You can check that there exists a potential function, $U$, such that $\mathbf{F} = -\nabla U $, since $\nabla \wedge \mathbf{F} = 0$ (then, $\mathbf{F}$ is known as a force field). You can also verify that $U$ is given by:
$$ U(x,y) =- \frac{x^2}{y},$$
which is continuous in its domain, which is the same as the domain of $\mathbf{F}$.
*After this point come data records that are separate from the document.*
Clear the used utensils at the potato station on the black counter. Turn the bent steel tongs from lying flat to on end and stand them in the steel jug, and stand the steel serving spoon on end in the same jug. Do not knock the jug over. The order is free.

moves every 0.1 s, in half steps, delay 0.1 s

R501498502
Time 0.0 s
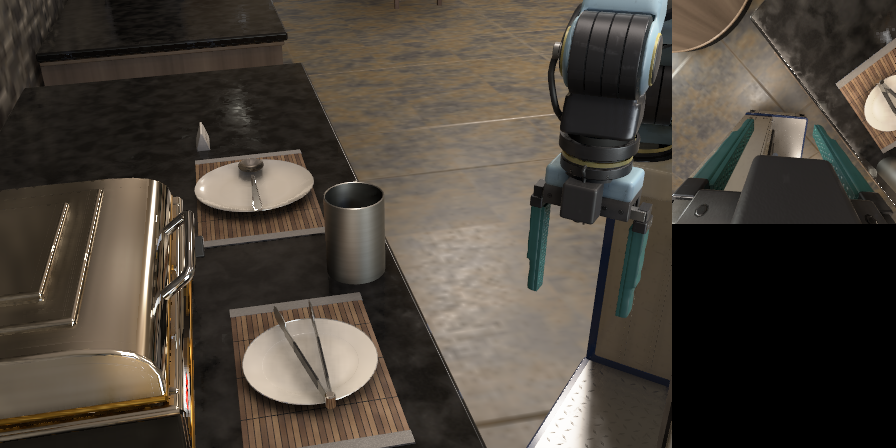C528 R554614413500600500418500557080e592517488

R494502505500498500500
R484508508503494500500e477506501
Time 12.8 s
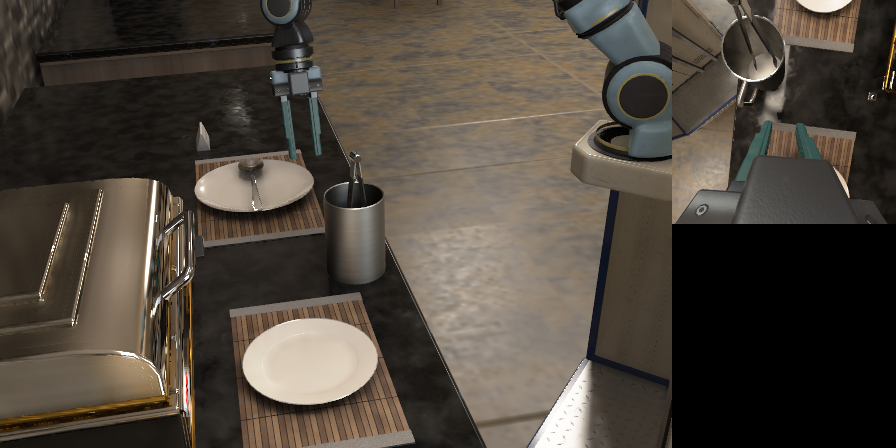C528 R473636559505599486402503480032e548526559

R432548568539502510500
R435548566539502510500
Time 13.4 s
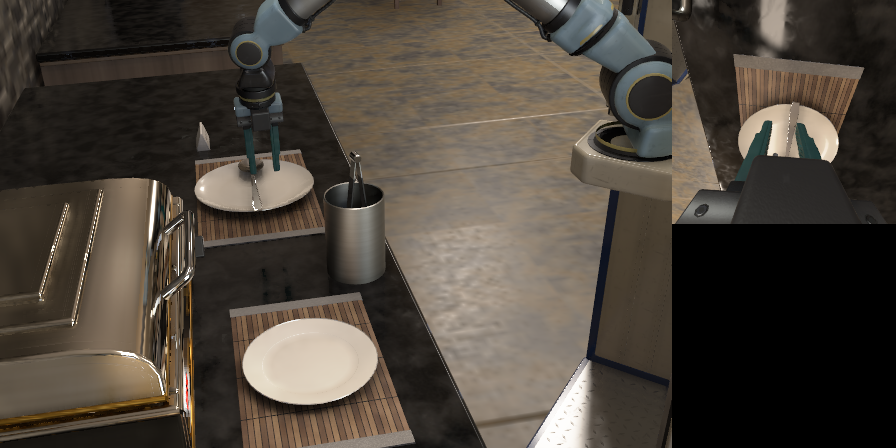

Therefore, you can simply compute the work done by the (conservative) force $\mathbf{F}$ as the difference of potential between the two points $A(-1,1)$ and $B(3,2)$, that is to say:
$$\color{blue}{W_{A\to B} = U(A)-U(B)}$$
Hope this helps.
Cheers!
Some thoughts:
An example of such a force which is not defined somewhere would be the force created by a punctual mass $M$ actuating on a mass $m$, which is given by:
$$ \mathbf{F} = - G \frac{Mm}{|\mathbf{r}|^3} \mathbf{r}.$$
The gravitational potential, $\phi = G M m/|\mathbf{r}|^2$ is not defined at $(x,y,z) = (0,0,0)$ but we can still compute the work done by gravity when actuating along a certain path. We call this potential energy.